Un auto come kilómetros a la velocidad del verano, como tantos otros sobre las costas de Rocha. No se sabe si es paseo o necesidad. Hay que buscar alguna playa con menos gente, o con aquel vendedor de choclos tan ricos, o donde están los amigos de los niños.

Desde su asiento, un niño —para quien los kilómetros son muchos más y pasan más lento que lo que dice la tecnología—, apenas logra ver el tapizado y las nucas de sus padres. Qué aburridos son los padres cuando están de espaldas.

La ventana como aliada, la mirada perdida, la cabeza vagando en pensamientos infantiles, de esos que ya son inalcanzables para los adultos. El niño mira al mar y el mar mira al niño. Muchos no lo saben, pero el océano está plagado de ojos.

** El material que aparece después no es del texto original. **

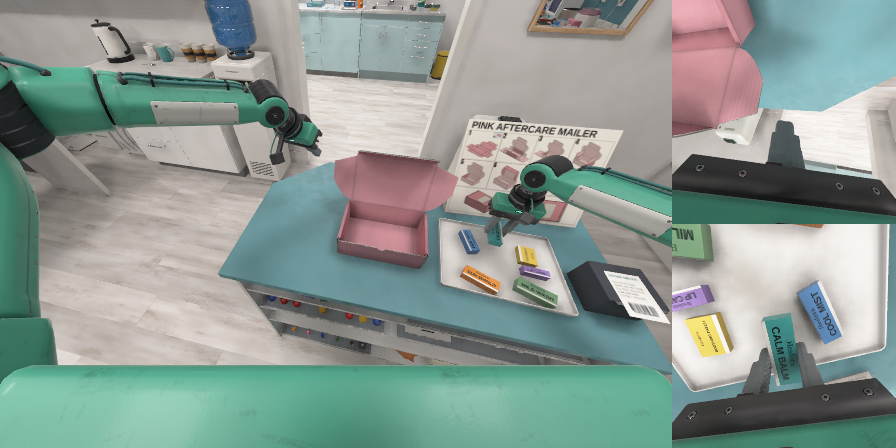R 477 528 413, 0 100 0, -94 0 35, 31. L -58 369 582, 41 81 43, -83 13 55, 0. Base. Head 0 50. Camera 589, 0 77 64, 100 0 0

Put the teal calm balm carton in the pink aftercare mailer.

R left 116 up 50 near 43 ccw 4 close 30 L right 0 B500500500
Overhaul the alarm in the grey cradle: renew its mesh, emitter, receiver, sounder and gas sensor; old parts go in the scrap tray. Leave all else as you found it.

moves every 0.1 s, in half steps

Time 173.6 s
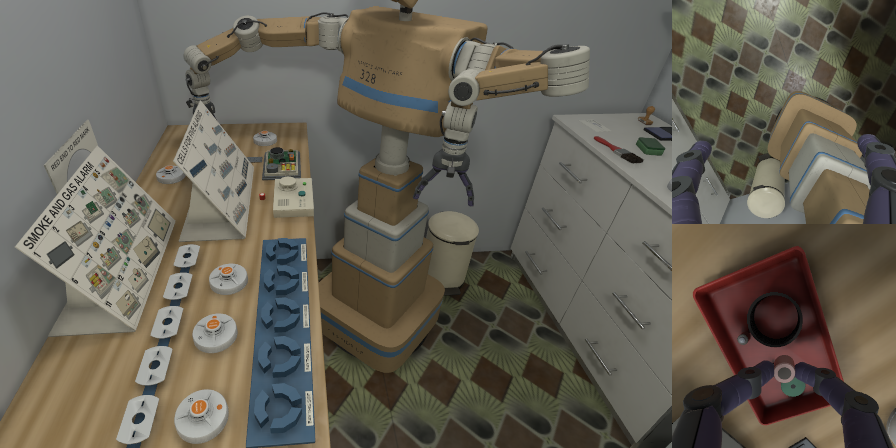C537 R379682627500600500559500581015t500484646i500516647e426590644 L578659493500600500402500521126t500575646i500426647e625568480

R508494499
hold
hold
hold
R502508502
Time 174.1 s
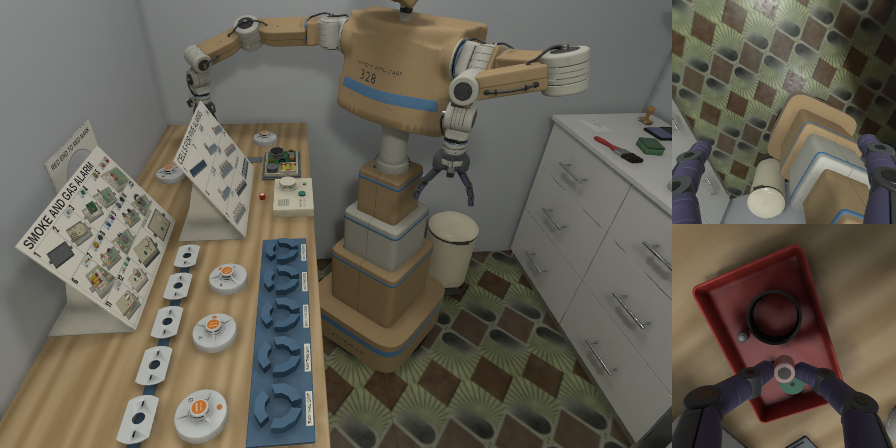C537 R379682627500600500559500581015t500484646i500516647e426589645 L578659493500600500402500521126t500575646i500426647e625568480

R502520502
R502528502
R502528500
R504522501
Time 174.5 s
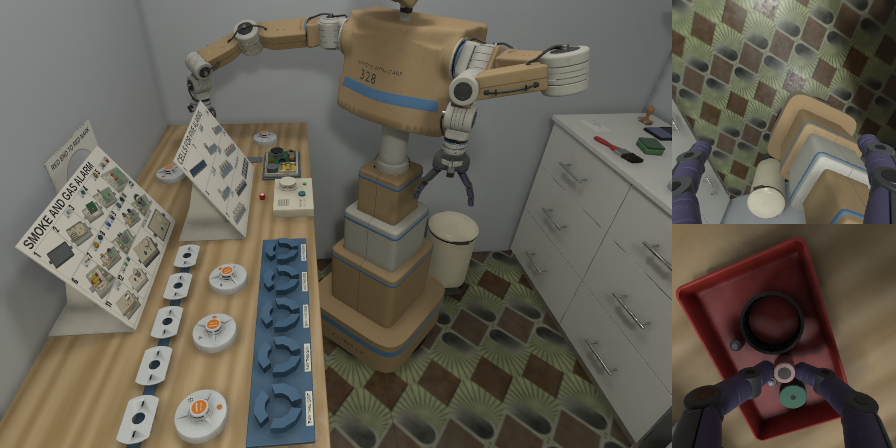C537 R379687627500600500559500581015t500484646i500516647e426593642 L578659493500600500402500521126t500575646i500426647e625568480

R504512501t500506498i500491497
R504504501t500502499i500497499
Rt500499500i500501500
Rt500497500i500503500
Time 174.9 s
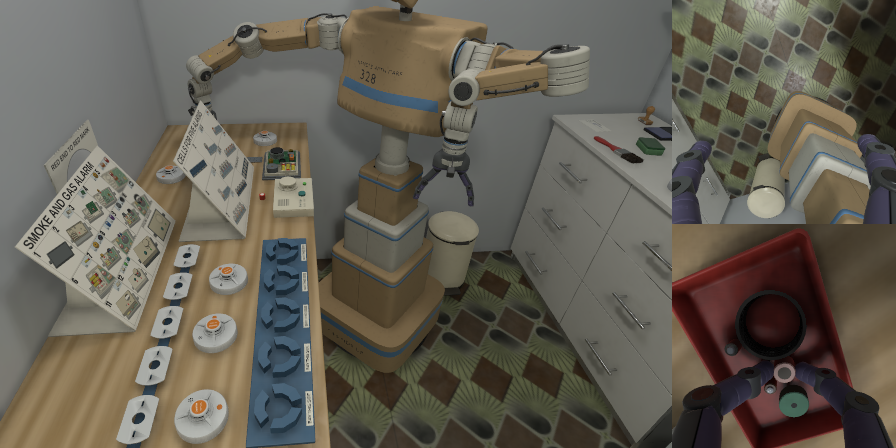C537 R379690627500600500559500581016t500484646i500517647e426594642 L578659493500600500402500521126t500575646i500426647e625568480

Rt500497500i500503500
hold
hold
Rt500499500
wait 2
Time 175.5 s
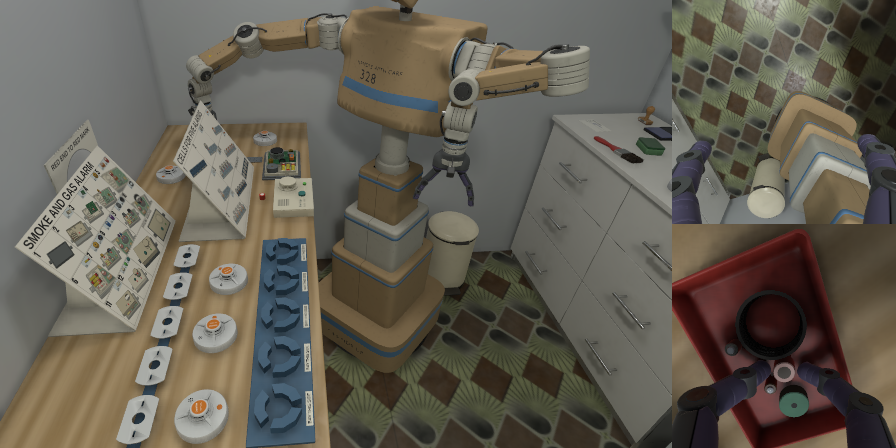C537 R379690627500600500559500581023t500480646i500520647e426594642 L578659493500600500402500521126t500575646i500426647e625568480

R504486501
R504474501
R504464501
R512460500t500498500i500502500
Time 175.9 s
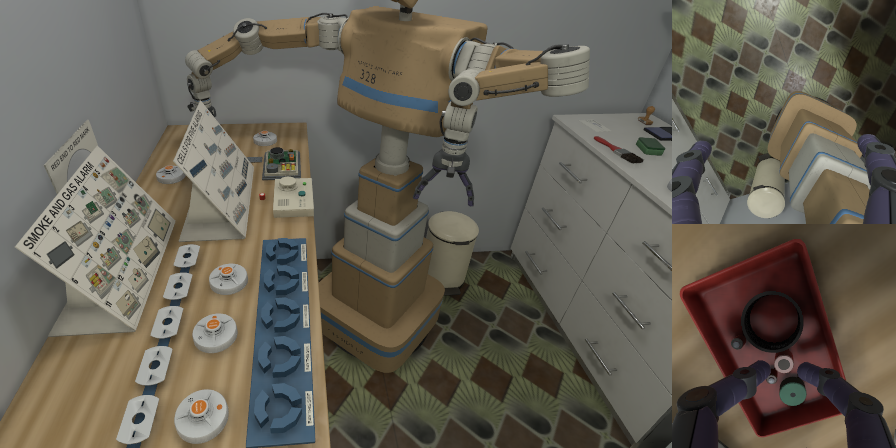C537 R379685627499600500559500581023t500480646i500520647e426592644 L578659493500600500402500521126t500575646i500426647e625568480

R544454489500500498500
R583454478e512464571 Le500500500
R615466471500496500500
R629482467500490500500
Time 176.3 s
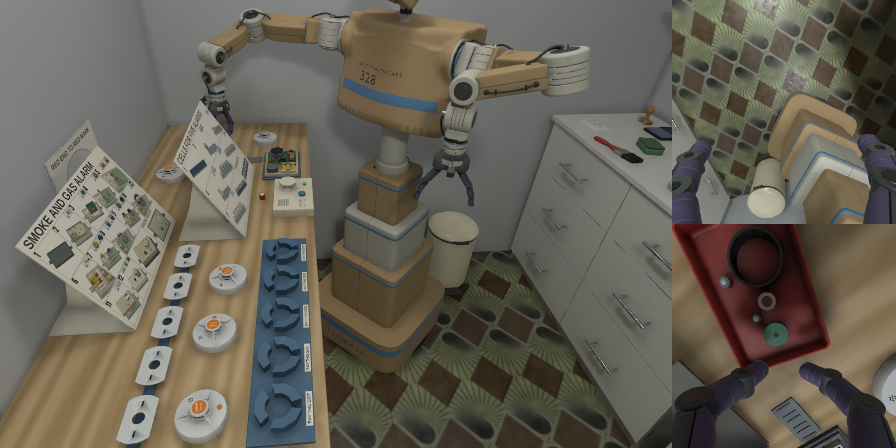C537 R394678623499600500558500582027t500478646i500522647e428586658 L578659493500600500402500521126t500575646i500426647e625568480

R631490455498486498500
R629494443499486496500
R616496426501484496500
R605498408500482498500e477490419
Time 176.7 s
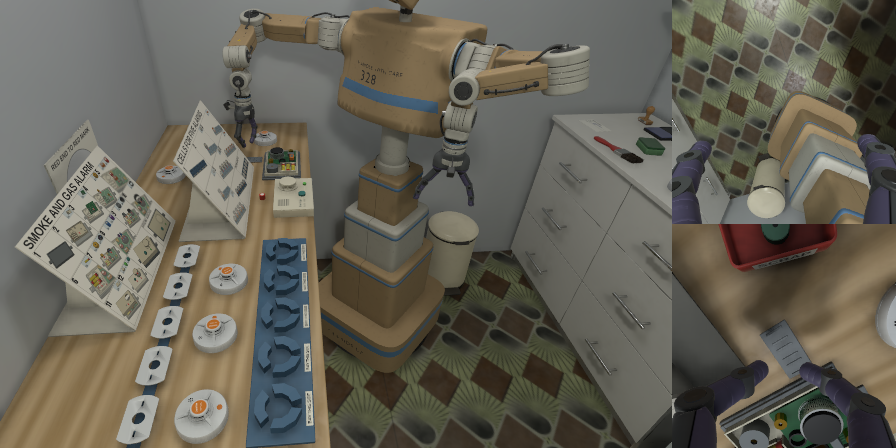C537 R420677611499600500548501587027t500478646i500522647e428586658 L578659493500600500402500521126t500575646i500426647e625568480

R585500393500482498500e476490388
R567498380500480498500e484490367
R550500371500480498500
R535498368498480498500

Julián sí lo sabe. Hace semanas que le viene dando vueltas en la cabeza la curiosidad por esos señores que flotan en el agua. El auto sigue comiendo kilómetros y Julián sigue encontrando sus ojos con los cientos de ojos que tiene el mar. Hasta que todos los hilos del pensamiento se juntan en ese punto en que se encuentran las ideas maravillosas. Y lo dice: “Quiero disfrazarme como ellos, quiero un disfraz de surfista”. Lo dice una y mil veces, sin énfasis, con esa tranquilidad que siempre tuvo Julián de niño, con la calma de los que saben que las cosas van a pasar.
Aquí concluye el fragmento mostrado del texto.